Final answer:
To test the claim that the standard deviation of birth weights of Chinese babies is equal to 567 g, the chi-square test for variability is used. The null hypothesis states that the population variance equals 567 squared grams squared, and it is tested against an alternative hypothesis with a significance level of 0.01.
Step-by-step explanation:
To test the claim that the standard deviation of birth weights of Chinese babies is equal to 567 g, we use the chi-square test for variability. With a sample of 81 Chinese babies with a mean birth weight of 3245 g and a standard deviation of 466 g, we want to test if there is a significant difference compared to the standard deviation of 567 g for Caucasian babies.
We will formulate the hypotheses as follows:
- H0: σ^2 = 567^2 (The population variance is 567 squared grams squared.)
- Ha: σ^2 ≠ 567^2 (The population variance is not 567 squared grams squared.)

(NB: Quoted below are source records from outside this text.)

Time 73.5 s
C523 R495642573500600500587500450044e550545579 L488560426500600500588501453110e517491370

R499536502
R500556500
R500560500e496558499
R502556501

The test statistic for this hypothesis test is calculated using the formula:
Chi-square statistic = (n - 1)s^2 / σ^2
where n = 81 (the sample size), s = 466 g (the sample standard deviation), and σ = 567 g (the claimed population standard deviation).
Plugging in the values, we get:
Chi-square statistic = (81 - 1) * 466^2 / 567^2
The calculated chi-square statistic is then compared against the chi-square distribution table value with n - 1 degrees of freedom (80 in this case), at the chosen significance level of 0.01 to determine if the null hypothesis can be rejected.